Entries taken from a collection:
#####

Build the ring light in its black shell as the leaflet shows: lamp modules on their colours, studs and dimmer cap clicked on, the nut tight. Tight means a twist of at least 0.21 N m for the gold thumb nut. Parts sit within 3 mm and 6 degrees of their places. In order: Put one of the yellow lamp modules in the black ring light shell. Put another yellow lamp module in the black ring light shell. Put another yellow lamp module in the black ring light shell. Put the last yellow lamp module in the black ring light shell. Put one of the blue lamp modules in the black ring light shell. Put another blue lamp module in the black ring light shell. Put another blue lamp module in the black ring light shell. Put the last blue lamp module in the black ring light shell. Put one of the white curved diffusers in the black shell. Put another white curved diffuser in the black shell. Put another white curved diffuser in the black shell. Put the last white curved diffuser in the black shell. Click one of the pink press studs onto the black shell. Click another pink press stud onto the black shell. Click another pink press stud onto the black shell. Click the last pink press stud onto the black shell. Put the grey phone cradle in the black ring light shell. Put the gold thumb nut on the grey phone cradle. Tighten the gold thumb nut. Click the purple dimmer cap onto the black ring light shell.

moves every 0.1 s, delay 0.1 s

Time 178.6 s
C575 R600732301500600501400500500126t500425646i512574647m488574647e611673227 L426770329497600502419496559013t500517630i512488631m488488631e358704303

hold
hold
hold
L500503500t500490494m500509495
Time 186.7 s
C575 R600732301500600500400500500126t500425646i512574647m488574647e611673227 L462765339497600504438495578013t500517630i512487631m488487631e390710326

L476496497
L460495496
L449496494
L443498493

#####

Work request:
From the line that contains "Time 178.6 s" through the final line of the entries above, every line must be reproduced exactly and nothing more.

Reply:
Time 178.6 s
C575 R600732301500600501400500500126t500425646i512574647m488574647e611673227 L426770329497600502419496559013t500517630i512488631m488488631e358704303

hold
hold
hold
L500503500t500490494m500509495
Time 186.7 s
C575 R600732301500600500400500500126t500425646i512574647m488574647e611673227 L462765339497600504438495578013t500517630i512487631m488487631e390710326

L476496497
L460495496
L449496494
L443498493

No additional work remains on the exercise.